Kesenjangan Penetrasi Internet di Kawasan Indonesia Timur Capai Sebelas Persen

Kesenjangan Penetrasi Internet di Kawasan Indonesia Timur Capai Sebelas Persen
Foto: Ilustrasi Kesenjangan Penetrasi Internet di Kawasan Indonesia Timur Capai Sebelas Persen.

Tingkat penetrasi internet di wilayah Indonesia Timur dilaporkan baru menyentuh angka 69,26 persen berdasarkan data survei Asosiasi Penyelenggara Jasa Internet Indonesia (APJII) 2025 yang dirilis pada Jumat (17/4/2026). Angka tersebut menunjukkan kesenjangan digital yang cukup lebar dibandingkan rata-rata penetrasi nasional yang kini telah mencapai 80,66 persen.

Kesenjangan ini menjadi indikasi bahwa pemerataan akses digital masih terhambat oleh kondisi geografis yang ekstrem di wilayah Maluku dan Papua. Dilansir dari Detik iNET, rintangan berupa hutan lebat, rangkaian pegunungan, serta status daerah kepulauan terpencil menjadi faktor utama sulitnya perluasan jaringan.

Kondisi infrastruktur fisik yang terbatas, seperti jaringan fiber optik dan Base Transceiver Station (BTS), menyebabkan munculnya titik buta sinyal atau blank spot di banyak lokasi. Hal ini berdampak langsung pada terbatasnya akses masyarakat terhadap layanan publik, informasi, dan potensi ekonomi digital nasional.

Pemerintah saat ini memfokuskan percepatan pembangunan infrastruktur di wilayah Tertinggal, Terdepan, dan Terluar (3T). Namun, pembangunan infrastruktur terestrial membutuhkan waktu investasi yang lama sehingga teknologi satelit diposisikan sebagai alternatif strategis untuk solusi konektivitas cepat.

Pihak Telkomsat menekankan bahwa satelit menjadi instrumen vital dalam menghubungkan wilayah yang sulit dijangkau oleh kabel fisik maupun menara seluler konvensional demi mewujudkan transformasi digital yang inklusif.

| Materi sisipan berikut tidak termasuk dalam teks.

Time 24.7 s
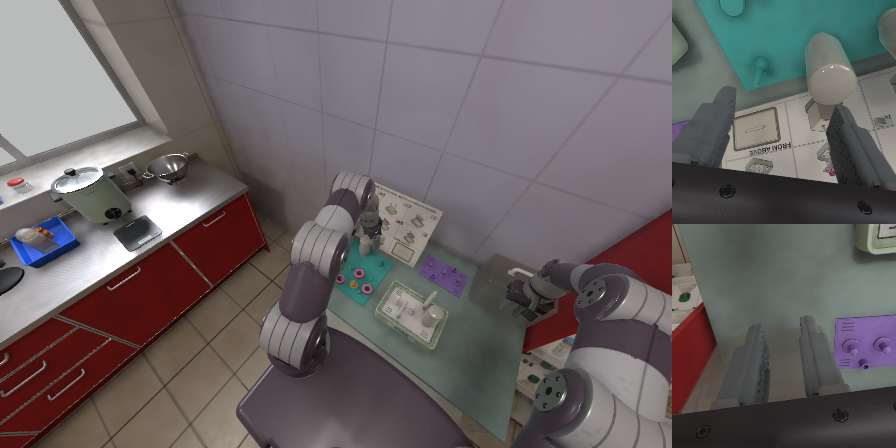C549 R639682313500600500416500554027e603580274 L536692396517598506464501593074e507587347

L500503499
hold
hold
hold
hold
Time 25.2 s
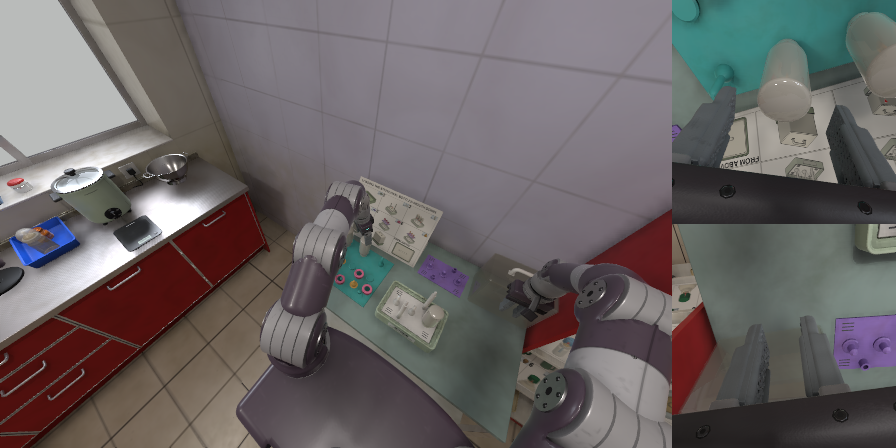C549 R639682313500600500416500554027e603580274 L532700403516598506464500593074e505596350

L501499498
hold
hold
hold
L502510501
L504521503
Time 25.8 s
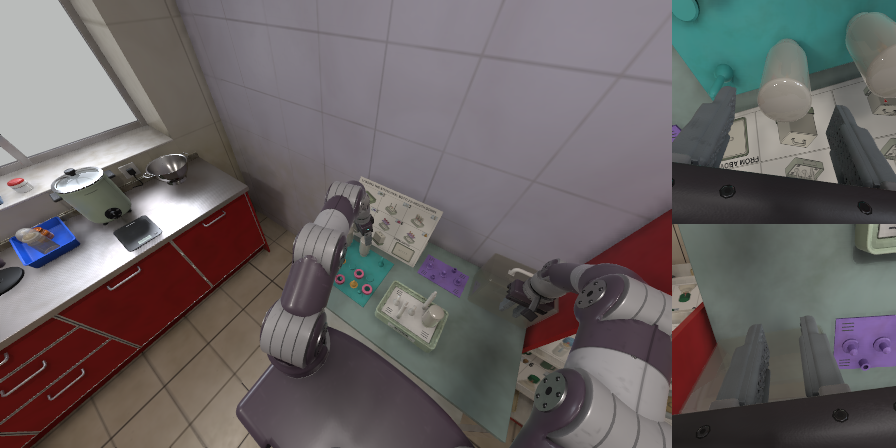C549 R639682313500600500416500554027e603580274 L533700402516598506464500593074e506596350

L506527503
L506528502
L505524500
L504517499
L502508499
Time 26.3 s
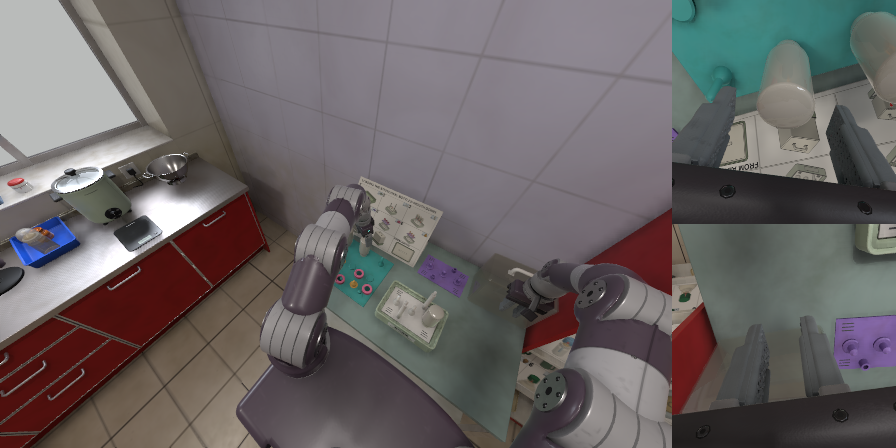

"Sebagai negara kepulauan dengan tantangan geografis yang tinggi, Indonesia membutuhkan solusi konektivitas yang mampu menjangkau daerah terpencil tanpa bergantung pada pembangunan jaringan fisik yang kompleks dan memerlukan waktu panjang. Di sinilah satelit memainkan peran penting sebagai tulang punggung konektivitas di wilayah-wilayah tersebut," ujar Telkomsat.

Pemanfaatan koneksi satelit tersebut telah mencakup berbagai sektor krusial seperti pendidikan melalui pembelajaran jarak jauh dan sektor kesehatan melalui layanan telemedicine. Penguatan infrastruktur digital ini diharapkan mampu meningkatkan kualitas hidup dan memperluas jangkauan pasar bagi pelaku UMKM di daerah terpencil.

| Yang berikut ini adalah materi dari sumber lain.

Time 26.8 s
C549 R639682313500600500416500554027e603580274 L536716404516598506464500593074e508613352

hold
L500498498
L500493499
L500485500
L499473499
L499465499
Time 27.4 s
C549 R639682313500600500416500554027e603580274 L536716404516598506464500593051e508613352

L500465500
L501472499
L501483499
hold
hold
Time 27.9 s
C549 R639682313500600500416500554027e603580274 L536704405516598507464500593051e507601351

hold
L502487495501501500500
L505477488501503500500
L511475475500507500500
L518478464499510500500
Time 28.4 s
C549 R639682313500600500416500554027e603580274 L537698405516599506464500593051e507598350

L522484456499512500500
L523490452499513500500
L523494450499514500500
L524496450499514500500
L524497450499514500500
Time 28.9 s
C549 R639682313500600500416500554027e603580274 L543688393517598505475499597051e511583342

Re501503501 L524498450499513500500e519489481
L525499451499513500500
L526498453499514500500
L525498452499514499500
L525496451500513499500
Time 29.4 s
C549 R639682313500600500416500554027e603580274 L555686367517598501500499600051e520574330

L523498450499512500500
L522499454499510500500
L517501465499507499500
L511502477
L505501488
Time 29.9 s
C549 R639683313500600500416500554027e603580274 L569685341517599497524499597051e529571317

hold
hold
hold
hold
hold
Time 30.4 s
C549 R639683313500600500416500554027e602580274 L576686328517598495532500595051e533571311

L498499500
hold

"Upaya ini penting agar manfaat konektivitas dapat dirasakan secara lebih merata oleh seluruh lapisan masyarakat, sekaligus mendorong pertumbuhan ekonomi dan peningkatan kualitas hidup di berbagai daerah," kata Telkomsat.

Integrasi layanan satelit menjadi prioritas untuk mengejar target pemerataan akses internet di Indonesia Timur agar setara dengan wilayah barat Indonesia. Langkah ini dipandang sebagai kunci utama dalam mendukung percepatan agenda transformasi digital nasional yang berkelanjutan.